I could not accept my failure and kept improving.
I noticed the problem increases the closer we get to the vertical axis, so i used that instead a damping constant.
It's pretty good now, even in a hard case like this, it nicely converges:

Though, to make the printed error zero, i'd need 42 iterations. It would need more work to map the error better.
So it surely is no great solution, but i found no cases where it does not work.

My improvement form before turned out a case of ‘make it seemingly better by making it actually worse’.
I'll completely replace the code from upper post - too much changes to mention them all.

I could not accept a working but slow solution.

Now it's really good, and i can recommend using it. I think 4 iterations are enough in any case, which was may goal. :D

Instead projecting to ellipse tangent line, i constructed a inner circle at the intersection of ellipse normal and up vector. It's neat. No magic constants, no damping, no thresholds.

I'm happy, and guess it's not much worse than Eberlys maybe, which i still should take a look at now…

Eberlys paper has even code.
And the code looks faster than mine, i'd guess something like 5-10x faster.
But he also states, for floats, his maximum iteration count is 149.

So i did this for a comparison, of which i don't know how fair it is:

					float move = vec2(ellipsePoint - oldEllipsePoint).Length(); // travelled distance withi current iteration
					ImGui::TextColored(ImVec4(R,G,B,1), "move %f", move);
					if (move < std::numeric_limits<float>::epsilon())
						break;				

It shows i need only 6 iterations in difficult cases to reach precision limits.

Thus i may even win over Eberlys method? How cool is that?

Or just Blasphemy? I'd reference him. He was here, but can't find his username.

Thaumaturge said:
If (and as far as) I understand your method correctly, it does seem pretty good, and should produce good results, I imagine!

This is how it works:

You can model an ellipse with circles along it's major axis.
So i get an approximate close point, construct the circle touching that point, calculate exact closest point on the circle, project it to the ellipse and proceed.
The projection errors reduce quickly, so it's fast, and i don't see any failure cases. (Though i have not worked out special cases causing divisions by zero, for example)
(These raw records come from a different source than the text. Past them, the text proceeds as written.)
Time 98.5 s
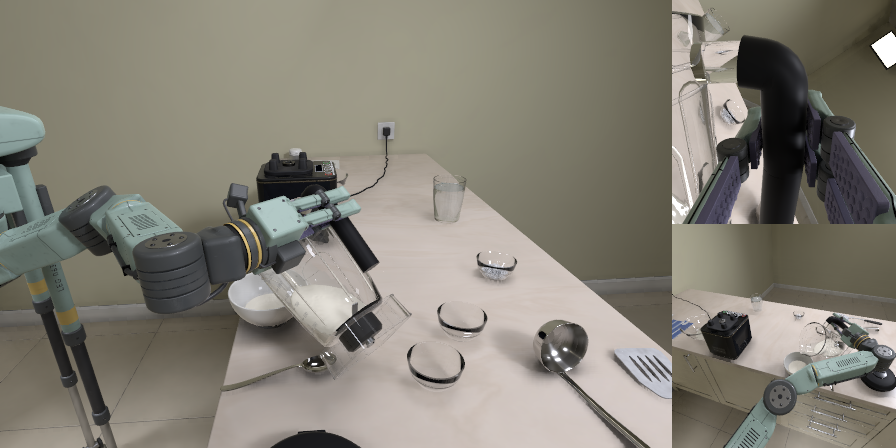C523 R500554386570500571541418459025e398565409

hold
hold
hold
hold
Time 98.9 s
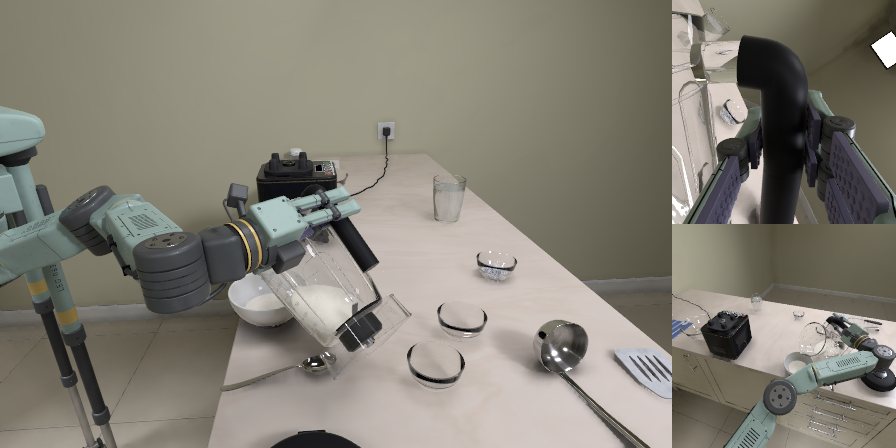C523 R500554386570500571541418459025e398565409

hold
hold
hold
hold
Problem with the former method of projecting the query point to the tangent was that this projection was often far away from the current guess on the ellipse, causing oscillations.
With the circles this can't happen because they are not infinite, opposed to a tangent.

Eberlys method surely is more elegant, as he probably constructs a equation to minimize distance, then working on just that ignoring geometry. The iterations are just 5 lines of code of root finding without a need to access memory.
And i guess it works well with much less than 150 iterations, so i really don't know which is faster. Accuracy is probably the same.